California Cruising July 1990.
Maps (250 pages),
With Oxshott Village sign mug
for scale purposes only.
A few pictures below if you find the story boring.
Sorry about the shorts and the knees.
Back in July 1990, I, for some reason, was feeling a bit flushed and decided to take my 16 year old son Dan for a fly drive to California. Some 22 years earlier in 1968 I had a similar urge to emigrate to Seattle, which we did, but the story for that trip can be found HERE.
So, I was fairly comfortable in navigating my way around the Highways, Byways and Freeways of The States in a gas guzzler on the wrong side of the road, or was it the right side of the road?
Any which way in order to plan the trip I bought a couple of highly detailed atlases (no GPS in 1990) of the area, which were way too heavy to tuck in my holdall, booked a return trip to LA with Virgin Atlantic and one fine day in July headed for Heathrow, boarded a Boeing 747 (with exquisitely designed leading edge variable camber flaps , not slats!), blasted down runway 28L and headed polewards for the great circle route to LA. The flight was, as far as I remember, spectacularly seamless.
Stepping out of the 747 onto the tarmac (no boarding bridges) into a blast of hot air at LA airport was the first reminder that we weren't in Oxshott Woods. Following acceptance at Passport Control we set off to find our gas guzzler which turned out to be a, sort of OK, Buick which somehow found its way to our first Airbnb, (except there was no Airbnb in those days) but damned if can remember how I booked our accommodation, must have been on something called the telephone. My scribbled sketches of the route around the sleazy end of LA gleaned from the atlases served very well except for a wrong turn into a dodgy area where we were told to vamoose pronto, ‘Si Si Signor Rodriguez, keep your sombrero on’.

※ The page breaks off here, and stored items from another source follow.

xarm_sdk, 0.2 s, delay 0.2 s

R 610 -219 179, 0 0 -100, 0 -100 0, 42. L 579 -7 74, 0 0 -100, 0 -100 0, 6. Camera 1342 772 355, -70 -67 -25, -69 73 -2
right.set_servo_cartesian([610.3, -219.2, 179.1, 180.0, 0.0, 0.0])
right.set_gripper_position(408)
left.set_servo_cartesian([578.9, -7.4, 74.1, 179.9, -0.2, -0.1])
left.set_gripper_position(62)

The plan for the first few days was to visit the original Disneyland, Howard Hughes's Spruce Goose, The Queen Mary at Long Beach and Universal Studios. These were all achieved and enjoyed without incident, except maybe our encounter with Jaws who tried very hard to swallow us up at Universal Studios. A number of meals were enjoyed along the way, they all came in large or extra large portions usually with a bucket of side salad and a cake thrown in!
Next on our itinerary was a cruise, threading our way through the outskirts of LA, and then heading east along Highway 15 to Las Vegas (about 270 miles) which, also, as far as I remember went without a hitch or even a hitch hiker on his/her way to Slab City, which of course didn't exist in those days although we did consider that maybe ‘Sad City’ would be an OK place to live, which, as you probably know is reserved for terminally ill airliners. Crossing the border into Nevada presented no problems.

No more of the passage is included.